Filmnya menghabiskan mayoritas durasi untuk: 1) Memperkenalkan Lewis Barnavelt (Owen Vaccaro), si bocah tertutup yang dianggap aneh oleh teman sebayanya, kepada dunia sihir ketika sang paman, Jonathan (Jack Black), menampung Lewis pasca kedua orang tuanya meninggal; dan 2) Menyoroti proses Lewis belajar menjadi warlock alias penyihir sebagaimana Jonathan. Tentu skenario buatan Eric Kripke (Boogeyman) kental aroma “underdog story”, lengkap dengan pesan soal “Kamu mempunyai kelebihan walau dipandang sebelah mata”.

Apabila anda perhatikan, dua poin di atas tak mengandung elemen pertempuran kebaikan melawan kejahatan seperti jamaknya film anak-anak. Elemen serupa tetap ada, namun datang begitu kisahnya melewati separuh jalan. Sebelum sampai di sana, Roth sanggup membawa kita mengarungi perjalanan menghibur. Visualnya, yang melibatkan kaca patri yang rutin berubah gambar, perabotan yang dapat bergerak, serta singa dari rumput yang menolak buang air di bak pasir, terlihat menarik  dalam balutan sinematografi Rogier Stoffers (School of Rock, The Vow, Death Wish). Deretan ide imajinatif tersebut memang didasari materi aslinya, tetapi visi kreatif Roth berjasa menghidupkannya.

Mengikuti formula “underdog story”, tentu montage berisi usaha Lewis melatih ilmu sihirnya bisa kita temui.

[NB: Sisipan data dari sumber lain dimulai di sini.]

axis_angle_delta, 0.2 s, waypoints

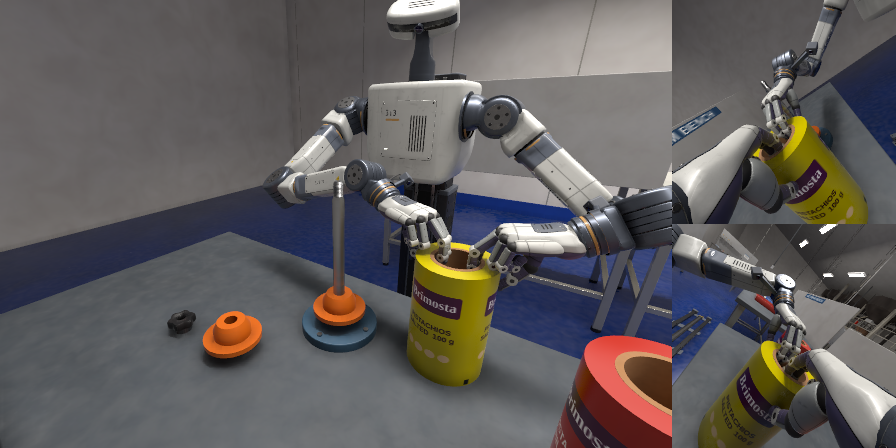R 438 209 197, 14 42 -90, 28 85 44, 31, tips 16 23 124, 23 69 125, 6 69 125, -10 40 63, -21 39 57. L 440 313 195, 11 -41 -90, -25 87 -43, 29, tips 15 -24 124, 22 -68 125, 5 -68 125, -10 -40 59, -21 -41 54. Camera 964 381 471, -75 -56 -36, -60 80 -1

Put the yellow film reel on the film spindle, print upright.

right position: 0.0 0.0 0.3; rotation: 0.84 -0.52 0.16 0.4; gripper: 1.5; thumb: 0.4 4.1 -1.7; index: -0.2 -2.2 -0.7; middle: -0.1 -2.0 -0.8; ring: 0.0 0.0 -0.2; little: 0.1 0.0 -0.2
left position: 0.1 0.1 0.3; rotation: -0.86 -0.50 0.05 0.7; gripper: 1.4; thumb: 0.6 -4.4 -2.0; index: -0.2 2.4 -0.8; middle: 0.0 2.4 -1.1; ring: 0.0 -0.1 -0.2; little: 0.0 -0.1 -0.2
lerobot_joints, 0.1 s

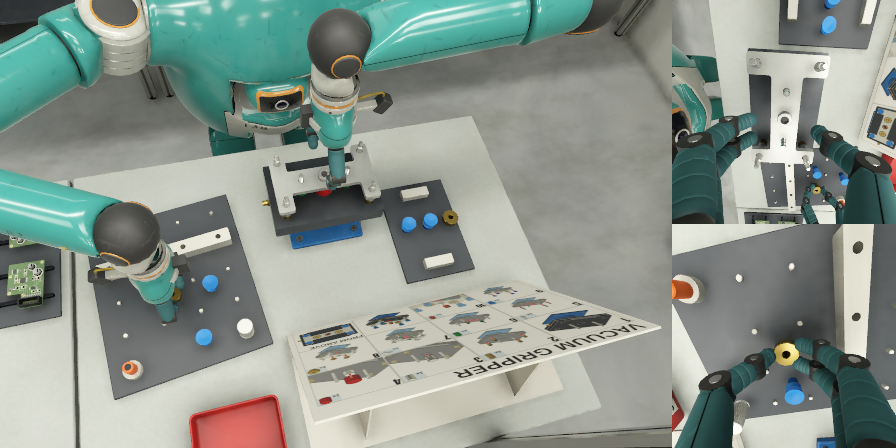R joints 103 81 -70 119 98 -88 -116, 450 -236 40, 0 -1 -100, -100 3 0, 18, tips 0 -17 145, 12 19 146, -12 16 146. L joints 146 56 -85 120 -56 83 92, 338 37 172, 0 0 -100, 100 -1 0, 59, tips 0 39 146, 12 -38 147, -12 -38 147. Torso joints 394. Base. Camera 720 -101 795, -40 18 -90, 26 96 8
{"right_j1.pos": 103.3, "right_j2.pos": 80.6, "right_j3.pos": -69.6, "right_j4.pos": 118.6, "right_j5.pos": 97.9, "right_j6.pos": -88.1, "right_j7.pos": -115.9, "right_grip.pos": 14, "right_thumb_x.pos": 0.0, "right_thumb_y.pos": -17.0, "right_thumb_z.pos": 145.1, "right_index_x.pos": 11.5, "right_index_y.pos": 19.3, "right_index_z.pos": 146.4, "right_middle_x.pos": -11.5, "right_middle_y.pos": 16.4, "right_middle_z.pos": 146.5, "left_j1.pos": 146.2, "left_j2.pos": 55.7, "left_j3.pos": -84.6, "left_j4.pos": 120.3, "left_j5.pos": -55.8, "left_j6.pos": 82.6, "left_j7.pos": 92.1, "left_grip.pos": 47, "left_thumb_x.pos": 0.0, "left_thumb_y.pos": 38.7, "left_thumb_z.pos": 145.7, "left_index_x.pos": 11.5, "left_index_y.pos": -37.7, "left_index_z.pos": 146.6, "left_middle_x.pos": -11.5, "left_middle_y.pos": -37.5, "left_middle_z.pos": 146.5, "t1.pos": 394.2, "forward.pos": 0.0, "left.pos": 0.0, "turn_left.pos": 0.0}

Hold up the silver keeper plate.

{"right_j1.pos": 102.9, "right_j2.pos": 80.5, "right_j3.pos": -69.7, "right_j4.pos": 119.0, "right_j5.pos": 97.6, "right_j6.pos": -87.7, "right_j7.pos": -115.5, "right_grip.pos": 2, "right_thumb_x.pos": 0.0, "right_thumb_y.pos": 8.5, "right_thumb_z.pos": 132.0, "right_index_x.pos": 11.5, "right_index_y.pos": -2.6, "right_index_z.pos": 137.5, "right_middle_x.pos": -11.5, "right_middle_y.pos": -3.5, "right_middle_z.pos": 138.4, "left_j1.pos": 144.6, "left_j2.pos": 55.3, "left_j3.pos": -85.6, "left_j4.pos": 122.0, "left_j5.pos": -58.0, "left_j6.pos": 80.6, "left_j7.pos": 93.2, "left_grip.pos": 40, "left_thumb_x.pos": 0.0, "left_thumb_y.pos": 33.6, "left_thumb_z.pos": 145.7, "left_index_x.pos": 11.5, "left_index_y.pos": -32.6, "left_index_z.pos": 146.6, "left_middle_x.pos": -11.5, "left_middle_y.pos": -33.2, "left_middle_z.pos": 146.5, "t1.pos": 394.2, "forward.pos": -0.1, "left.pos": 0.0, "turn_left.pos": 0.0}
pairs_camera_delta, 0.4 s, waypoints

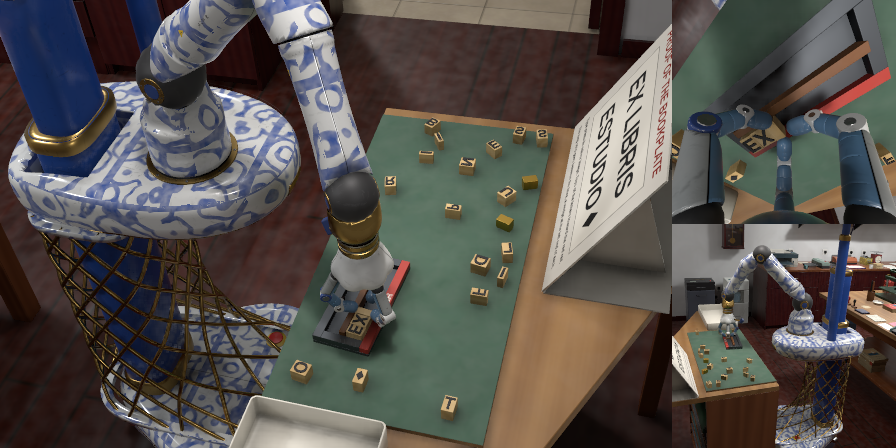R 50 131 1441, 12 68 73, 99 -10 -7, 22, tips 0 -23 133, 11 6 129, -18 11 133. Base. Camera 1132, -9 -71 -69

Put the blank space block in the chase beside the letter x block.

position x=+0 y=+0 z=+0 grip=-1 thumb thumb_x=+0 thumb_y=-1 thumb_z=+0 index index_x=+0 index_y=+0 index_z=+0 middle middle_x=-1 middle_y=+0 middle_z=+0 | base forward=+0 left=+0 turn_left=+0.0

Montage yang berjalan singkat namun memikat lewat humor yang tampil kuat berkat keberadaan Jack Black selaku salah satu keputusan casting yang tepat. Black sempurna menangani peran di dunia fantasi ajaib seperti ini. Vaccaro si aktor cilik pun tampil apik, khususnya saat diminta menangis tanpa perlu terlihat menyebalkan. Tapi bintang terbesar film ini jelas Cate Blanchett sebagai Florence Zimmerman, penyihir wanita tetangga Jonathan dengan obsesi terhadap warna ungu. Pakaiannya berwarna ungu, bahkan ia berusaha mengubah ularnya menjadi ungu.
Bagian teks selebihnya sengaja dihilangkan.